John Singer Sargent may have tried to say something about a friend’s family when he created the painting The Daughters of Edward Darley Boit in their sumptuous Paris apartment.
Sargent had just started to make a name for himself. Just a few years earlier, the author Henry James wrote he offered “the slightly ‘uncanny’ spectacle of a talent which on the very threshold of its career has nothing more to learn.”
Sargent and Boit were friends who painted together, though Boit remained an amateur all his life. Boit came from Boston, a Harvard graduate, athletic, handsome and rich. His family fortune came from the China trade. He married Mary Cushing, the only daughter of wealthy China trader John Perkins Cushing. At the time of the painting, she had recently died, leaving her husband to care for their four daughters.
Sargent traveled in the same cosmopolitan haute bourgeois circles as Boit. He was born on Jan. 12, 1856, in Florence, Italy, to Massachusetts expatriates living off savings and a small inheritance. His parents have been described as ‘feckless hypochondriacs’ who drifted quietly around Europe.

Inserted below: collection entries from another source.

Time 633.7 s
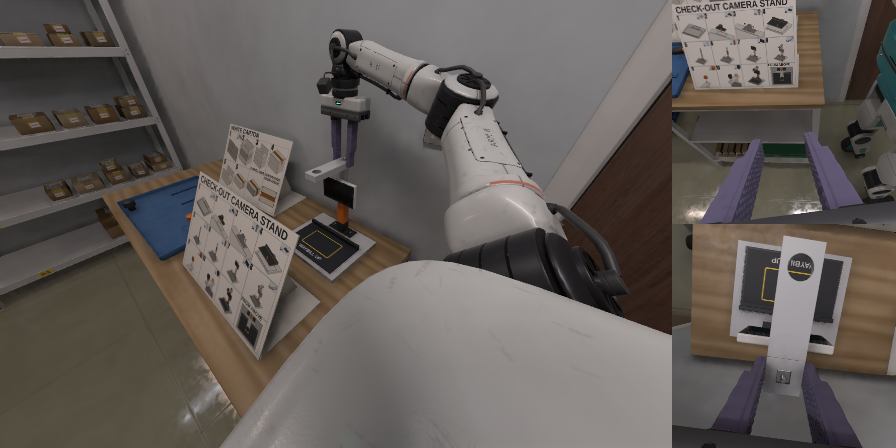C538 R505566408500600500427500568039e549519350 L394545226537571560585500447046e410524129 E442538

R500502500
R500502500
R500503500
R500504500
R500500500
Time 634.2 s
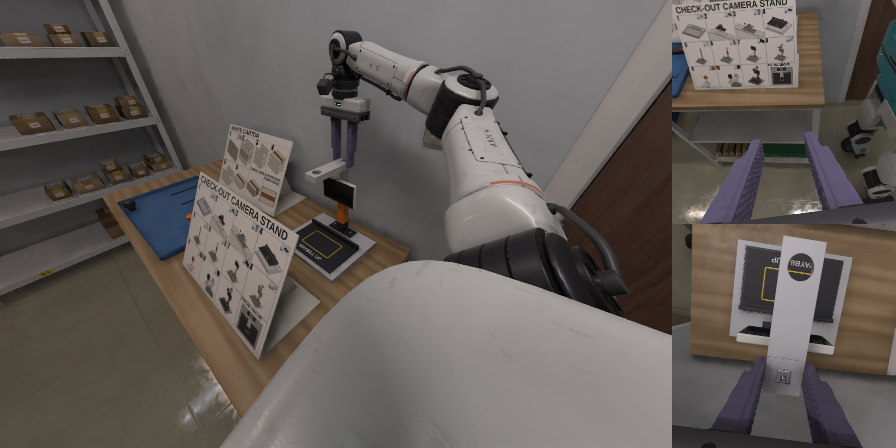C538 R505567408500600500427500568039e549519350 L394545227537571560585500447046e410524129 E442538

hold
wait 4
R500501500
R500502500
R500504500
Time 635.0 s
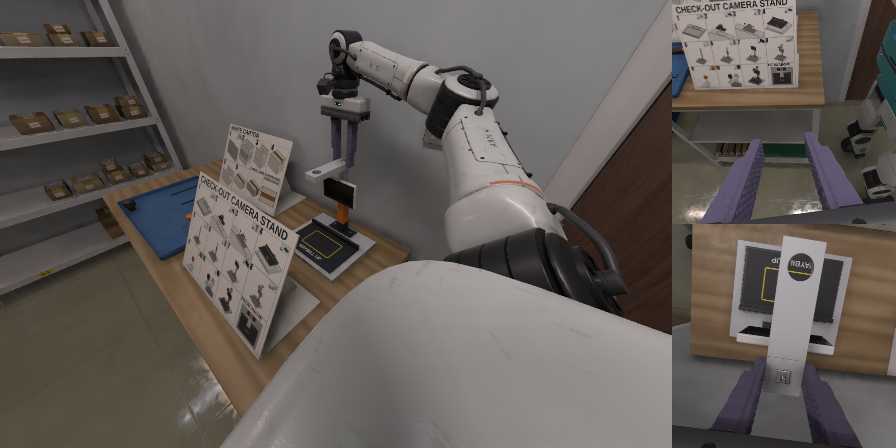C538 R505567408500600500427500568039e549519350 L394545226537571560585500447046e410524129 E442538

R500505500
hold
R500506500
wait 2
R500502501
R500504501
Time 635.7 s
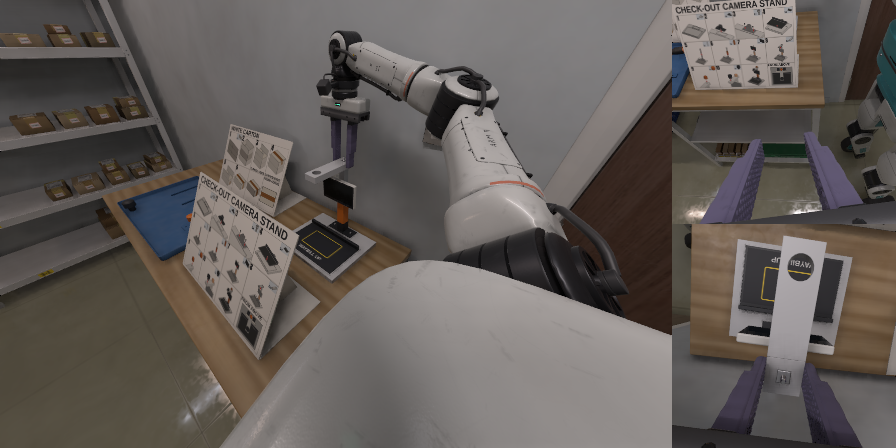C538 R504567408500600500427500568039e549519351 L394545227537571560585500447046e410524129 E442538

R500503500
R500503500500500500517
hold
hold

Their son was quite the opposite: an ambitious workaholic who flattered his way through society to win lucrative portrait commissions.
John Singer Sargent Paints
For the painting of the four sisters – Florence, Jane, Mary Louisa and Julia – Sargent chose not to group them together for a happy family portrait. He created an unusual tableau modeled after Diego Velasquez’ Las Meninas, which Sargent had copied in Spain. Though the four girls are in the same room, they appear isolated from each other.

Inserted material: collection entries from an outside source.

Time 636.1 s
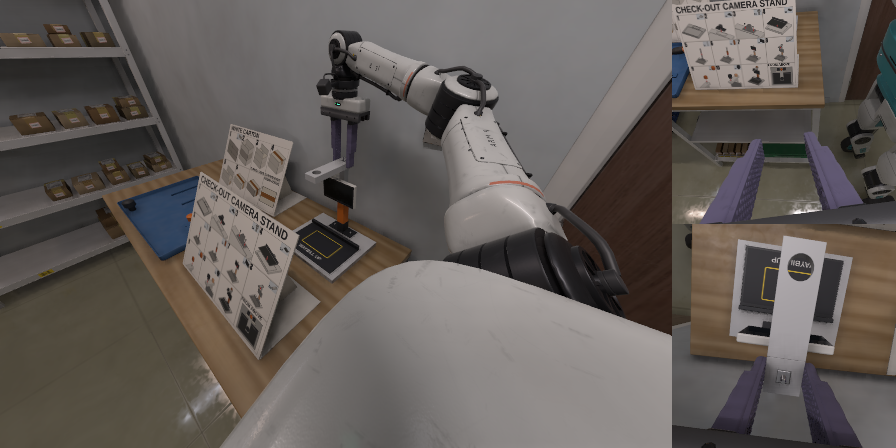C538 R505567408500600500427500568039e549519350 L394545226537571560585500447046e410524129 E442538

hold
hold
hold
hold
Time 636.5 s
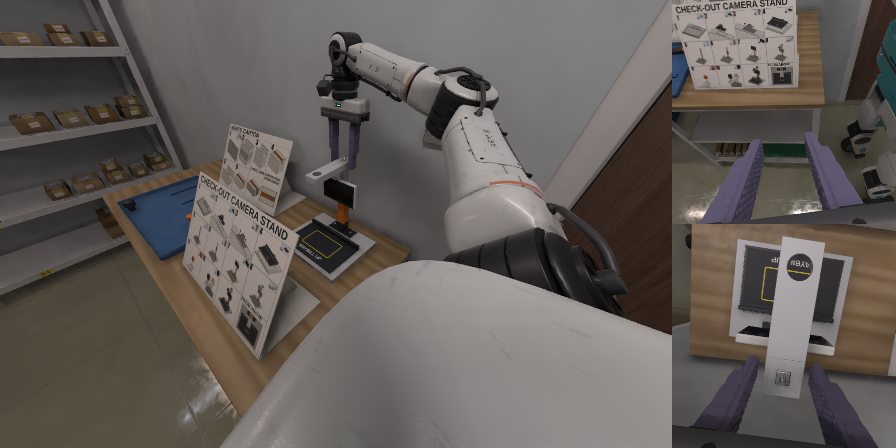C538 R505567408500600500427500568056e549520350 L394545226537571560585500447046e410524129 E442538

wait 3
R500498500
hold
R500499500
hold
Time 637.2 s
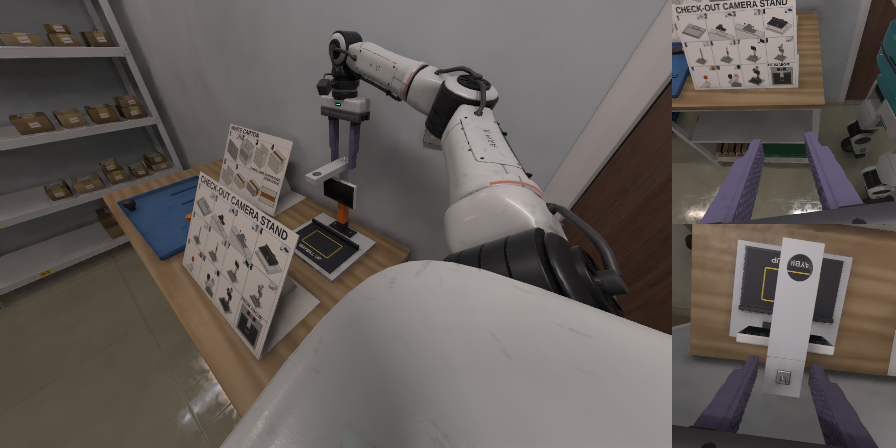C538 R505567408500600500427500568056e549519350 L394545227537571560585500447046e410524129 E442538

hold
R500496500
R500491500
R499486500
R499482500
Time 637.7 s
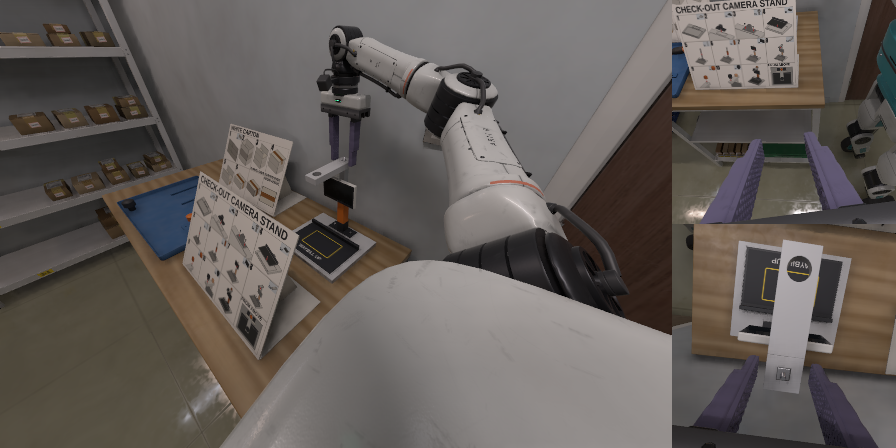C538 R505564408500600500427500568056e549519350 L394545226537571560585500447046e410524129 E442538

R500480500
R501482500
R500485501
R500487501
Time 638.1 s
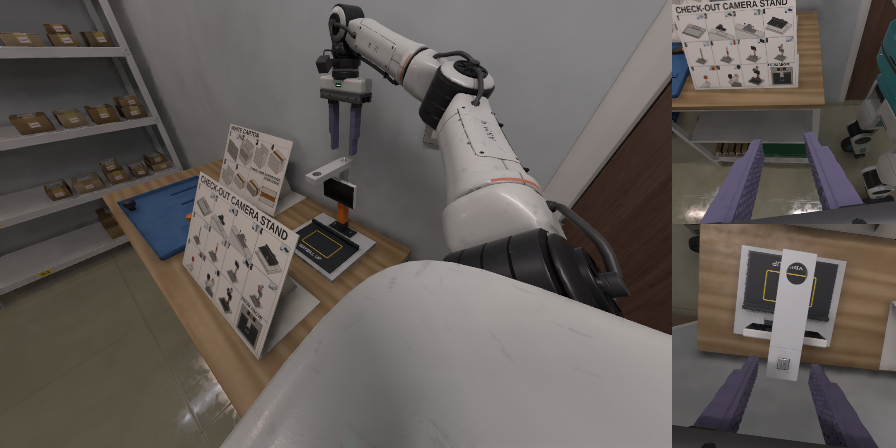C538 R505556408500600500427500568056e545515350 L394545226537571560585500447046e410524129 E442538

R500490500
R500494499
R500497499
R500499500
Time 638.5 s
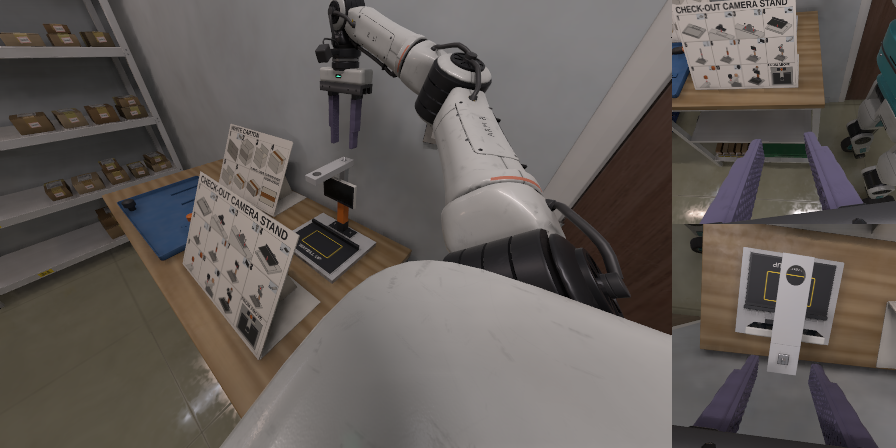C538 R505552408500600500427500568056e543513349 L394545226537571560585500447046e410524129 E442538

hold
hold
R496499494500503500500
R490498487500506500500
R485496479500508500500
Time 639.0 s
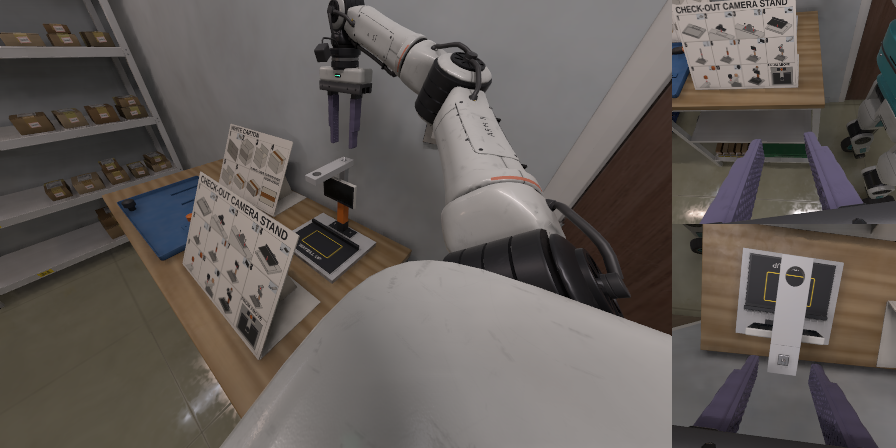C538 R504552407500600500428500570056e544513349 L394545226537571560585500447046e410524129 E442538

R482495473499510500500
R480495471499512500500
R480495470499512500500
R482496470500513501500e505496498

The Daughters of Edward Darley Boit evokes strong and varying reactions. It isn’t clear what exactly the girls are doing. Some suggested Sargent positioned the two older girls at the edge of a dark passageway to suggest their entry into adulthood.
Sargent may have picked up on a discordant strain in the Boit family. Fourteen years after he painted the four girls, Edward Darley Boit announced he would marry the 20-year-old friend of one of his younger daughters.
Their cousin Mary Boit then visited them in Paris just after the announcement.
“It is a very strange thing and I am more sorry for the girls than anything,” she wrote. “Uncle Ned quite scares me.”
None of the four girls married, and the two older ones had emotional problems when they got older. In 1919, they donated the painting to the Museum of Fine Arts, along with the two giant blue-and-white porcelain vases depicted in the work.
Critics accused John Singer Sargent for painting psychologically shallow portraits. But The Daughters of Edward Boit suggests otherwise.
This story was updated in 2020.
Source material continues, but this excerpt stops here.